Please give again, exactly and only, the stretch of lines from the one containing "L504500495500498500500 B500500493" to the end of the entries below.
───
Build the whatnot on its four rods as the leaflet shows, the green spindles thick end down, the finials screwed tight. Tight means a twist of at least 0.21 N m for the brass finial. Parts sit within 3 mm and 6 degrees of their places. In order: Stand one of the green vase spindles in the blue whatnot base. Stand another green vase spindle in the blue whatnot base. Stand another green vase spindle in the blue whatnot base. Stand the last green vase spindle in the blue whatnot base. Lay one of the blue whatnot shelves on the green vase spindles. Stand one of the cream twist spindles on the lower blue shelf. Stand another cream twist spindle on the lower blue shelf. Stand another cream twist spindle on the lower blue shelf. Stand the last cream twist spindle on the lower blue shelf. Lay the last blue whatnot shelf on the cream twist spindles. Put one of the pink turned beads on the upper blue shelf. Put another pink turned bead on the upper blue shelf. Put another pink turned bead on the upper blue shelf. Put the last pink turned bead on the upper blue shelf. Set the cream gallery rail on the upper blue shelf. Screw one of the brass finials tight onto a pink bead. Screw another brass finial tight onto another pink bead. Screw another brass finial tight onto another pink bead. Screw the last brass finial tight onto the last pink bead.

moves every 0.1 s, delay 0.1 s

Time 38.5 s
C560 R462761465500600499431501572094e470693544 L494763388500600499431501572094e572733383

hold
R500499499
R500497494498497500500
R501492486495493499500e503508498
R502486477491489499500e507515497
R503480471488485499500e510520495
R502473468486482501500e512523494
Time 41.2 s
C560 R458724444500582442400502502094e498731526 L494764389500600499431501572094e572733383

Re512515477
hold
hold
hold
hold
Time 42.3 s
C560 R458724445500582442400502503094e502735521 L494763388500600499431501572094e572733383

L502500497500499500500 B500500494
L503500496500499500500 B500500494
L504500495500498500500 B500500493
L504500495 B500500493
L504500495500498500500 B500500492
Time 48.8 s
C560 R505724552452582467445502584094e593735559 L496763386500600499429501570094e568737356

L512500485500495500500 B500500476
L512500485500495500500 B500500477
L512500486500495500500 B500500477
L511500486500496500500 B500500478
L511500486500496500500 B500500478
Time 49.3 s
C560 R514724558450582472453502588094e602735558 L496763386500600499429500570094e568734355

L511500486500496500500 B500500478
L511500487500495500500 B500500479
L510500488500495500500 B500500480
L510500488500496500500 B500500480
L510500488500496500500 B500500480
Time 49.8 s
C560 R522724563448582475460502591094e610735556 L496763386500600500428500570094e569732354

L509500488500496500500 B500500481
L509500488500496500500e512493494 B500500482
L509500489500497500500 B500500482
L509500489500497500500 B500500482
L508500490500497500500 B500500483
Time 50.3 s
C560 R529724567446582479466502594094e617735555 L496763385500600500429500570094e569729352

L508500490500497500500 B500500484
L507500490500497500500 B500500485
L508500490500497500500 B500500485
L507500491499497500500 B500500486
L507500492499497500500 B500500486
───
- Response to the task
L504500495500498500500 B500500493
L504500495 B500500493
L504500495500498500500 B500500492
Time 48.8 s
C560 R505724552452582467445502584094e593735559 L496763386500600499429501570094e568737356

L512500485500495500500 B500500476
L512500485500495500500 B500500477
L512500486500495500500 B500500477
L511500486500496500500 B500500478
L511500486500496500500 B500500478
Time 49.3 s
C560 R514724558450582472453502588094e602735558 L496763386500600499429500570094e568734355

L511500486500496500500 B500500478
L511500487500495500500 B500500479
L510500488500495500500 B500500480
L510500488500496500500 B500500480
L510500488500496500500 B500500480
Time 49.8 s
C560 R522724563448582475460502591094e610735556 L496763386500600500428500570094e569732354

L509500488500496500500 B500500481
L509500488500496500500e512493494 B500500482
L509500489500497500500 B500500482
L509500489500497500500 B500500482
L508500490500497500500 B500500483
Time 50.3 s
C560 R529724567446582479466502594094e617735555 L496763385500600500429500570094e569729352

L508500490500497500500 B500500484
L507500490500497500500 B500500485
L508500490500497500500 B500500485
L507500491499497500500 B500500486
L507500492499497500500 B500500486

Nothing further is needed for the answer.